The formats discussed so far are:
Initial proposal: A strong design goal is that the conversion from canonical XML to HTML should be round-trippable, that is, that it should be possible to convert the HTML back to XML with literally zero loss of semantic content. Conversion from and to the canonical XML might be done with XSLT. Response:
For the example of counter="requirement", there are ways that the information could be propagated, such as into a class name of list_counter_requirement, but that's kind of ugly and subject to issues when the namespace characters are different. (What do you do with a counter name that contains spaces or non-alphameric characters?) With a requirement of "all", each of these edge cases would need to be nailed down. But is it the type of semantic information that *needs* to be propagated? I really don't think so.
As of 2013-10-09, it is not clear whether or not the text output will be ASCII or UTF-8. The following assumes ASCII. If the format is UTF-8, then the following is wrong.
The text-only format must have the same character-set limitations as the current RFC format. For new RFCs that have non-ASCII characters in them, each such character must be represented as [*U+xxxx*], where xxxx is a 4- or 6- character hex value. The use case here is that it must be possible to convert all of the encoded versions of the non-ASCII characters in the text-only document exactly to the correct characters in the canonical document. The choice of [*U+xxxx*] was made because it is extremely unlikely for that sequence to be part of a normal RFC, even one that talks about Unicode code points by their hex values. For example, an author's name that is represented in the canonical format as “Martin Dürst” would be represented in the text-only format as “Martin D[*U+00FC*]rst”. This requires that lines in the text-only format be longer than 80 columns if those lines contain non-ASCII characters.
Dave thinks: disagree with the above paragraph. I'm leaning towards saying there should be a separate UTF-8 (e.g. .utf8) text version. And for either version I don't think any U+ sequence should appear for a person's name.
Paul thinks: if there are two versions, the .txt should be UTF-8 and the ASCII version should be .asc. If there is an all-ASCII version, we need to ask the authors how they want their names (mis)spelled in ASCII.
Initial proposal: There should be multiple text outputs: ASCII-only with page breaks, ASCII-only without page breaks, UTF-8 with page breaks, UTF-8 without page breaks.
Response: Limit the .txt output to one option only, as similar as reasonable to what is available today. That would be text, ascii-art only with links to images, page breaks with headers and footers.
The paginated text format needs to deal with the issue of paragraph or art that would be split over a page break.
[PH] Eliminate the problem is to just be willing to leave extra white space at the bottom of the paginated pages. If a single paragraph or figure is too large to fit on a paginated page (the tool should warn about this every time it emits paginated text output), the Production Center can break the paragraph or split the figure into two.

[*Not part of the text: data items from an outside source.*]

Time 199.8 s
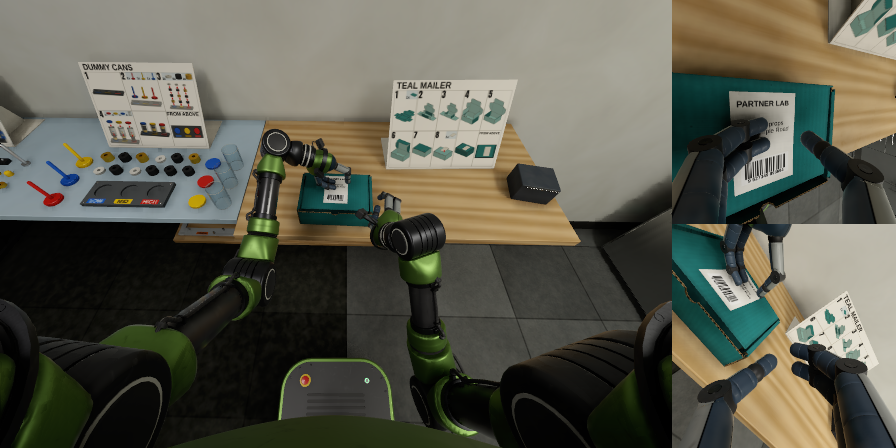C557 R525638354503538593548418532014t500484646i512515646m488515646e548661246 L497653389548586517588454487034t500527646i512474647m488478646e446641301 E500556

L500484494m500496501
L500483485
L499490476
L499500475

[TH] (widow == bottom line of a paragraph that winds up in the next column/page. orphan == top line of a paragraph that is separated from the rest of the paragraph by a column/page break.) In most cases, both can be eliminated by not limiting yourself to a strict number of lines (N) on a page, but allowing yourself to go to N+1. If the paragraph is exactly 3 lines long, then a page length of N+2 can eliminate both the widow and orphan.
If you must limit the page size to a maximum of N lines, then you can use a page length of N-1 lines to force another line onto the top of the next page. If headings occur prior to the orphan, then they must be moved to the next page as well. Paragraphs exactly 3 lines long that have been split in either direction would just be moved to the next page, along with any headings.

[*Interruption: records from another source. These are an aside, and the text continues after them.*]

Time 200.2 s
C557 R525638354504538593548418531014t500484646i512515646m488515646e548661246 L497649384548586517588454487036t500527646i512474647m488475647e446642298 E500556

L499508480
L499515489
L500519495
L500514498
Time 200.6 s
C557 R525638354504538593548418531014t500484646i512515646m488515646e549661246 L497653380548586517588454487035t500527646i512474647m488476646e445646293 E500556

Initial proposal: The document needs to include live links
For linking between RFCs, pointers to RFCs published before the format switchover will point to the TXT version For linking between RFCs, pointers to RFCs published after the format switchover will point to the PDF version and will allow for pointers to specific sections within a document The PDF version will include the standard front page header and include page numbers The PDF version will be sized for ???

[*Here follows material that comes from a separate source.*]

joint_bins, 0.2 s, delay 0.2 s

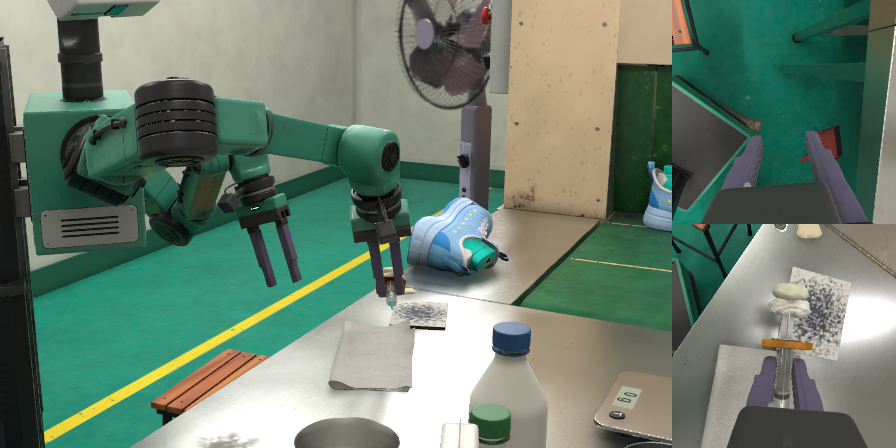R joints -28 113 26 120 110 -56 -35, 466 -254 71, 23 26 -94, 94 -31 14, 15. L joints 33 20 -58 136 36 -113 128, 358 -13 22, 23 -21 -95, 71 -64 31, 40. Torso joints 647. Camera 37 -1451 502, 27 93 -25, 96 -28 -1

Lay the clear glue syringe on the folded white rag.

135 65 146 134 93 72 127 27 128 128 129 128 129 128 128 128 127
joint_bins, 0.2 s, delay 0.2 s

Response: With HTML as an option, there is not a compelling case to require links in the PDF. One use case described was that of the IESG, several members of which choose to print out the PDF version for review. Links would not provide enough (any?) additional value to suggest we need to add this. Team suggests that the requirements for PDF do not actually need to change from what they are today: PDF as a direct copy of the TXT format with the inclusion of graphics.
Team also briefly considered how a tool like PrinceXML could generate PDF from HTML. That went to much in to implementation, and it was left as an example of something that might be possible and limit the number of tools needing to be modified or created.
If we also want to do MOBI (the native Amazon format), we might consider running the free-but-closed-source program from Amazon http://www.amazon.com/gp/feature.html?ie=UTF8&docId=1000765211. If people are hesitant about us even partially supporting that program, we could consider having a pointer to the program on an advisory page on rfc-editor.org.
If the HTML output is designed well, it can be used to create EPUB output with few, if any, additional requirements.